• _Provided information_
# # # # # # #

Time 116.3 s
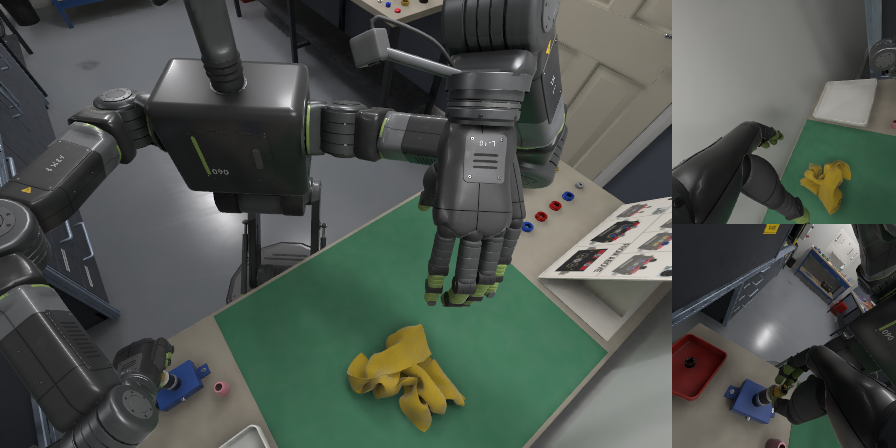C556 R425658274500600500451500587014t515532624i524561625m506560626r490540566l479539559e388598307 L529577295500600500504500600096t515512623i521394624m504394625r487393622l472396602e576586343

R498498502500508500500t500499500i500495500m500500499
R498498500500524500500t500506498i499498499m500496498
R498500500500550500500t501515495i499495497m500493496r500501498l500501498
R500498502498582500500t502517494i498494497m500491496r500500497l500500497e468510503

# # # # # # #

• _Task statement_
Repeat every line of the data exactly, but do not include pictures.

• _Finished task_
Time 116.3 s
C556 R425658274500600500451500587014t515532624i524561625m506560626r490540566l479539559e388598307 L529577295500600500504500600096t515512623i521394624m504394625r487393622l472396602e576586343

R498498502500508500500t500499500i500495500m500500499
R498498500500524500500t500506498i499498499m500496498
R498500500500550500500t501515495i499495497m500493496r500501498l500501498
R500498502498582500500t502517494i498494497m500491496r500500497l500500497e468510503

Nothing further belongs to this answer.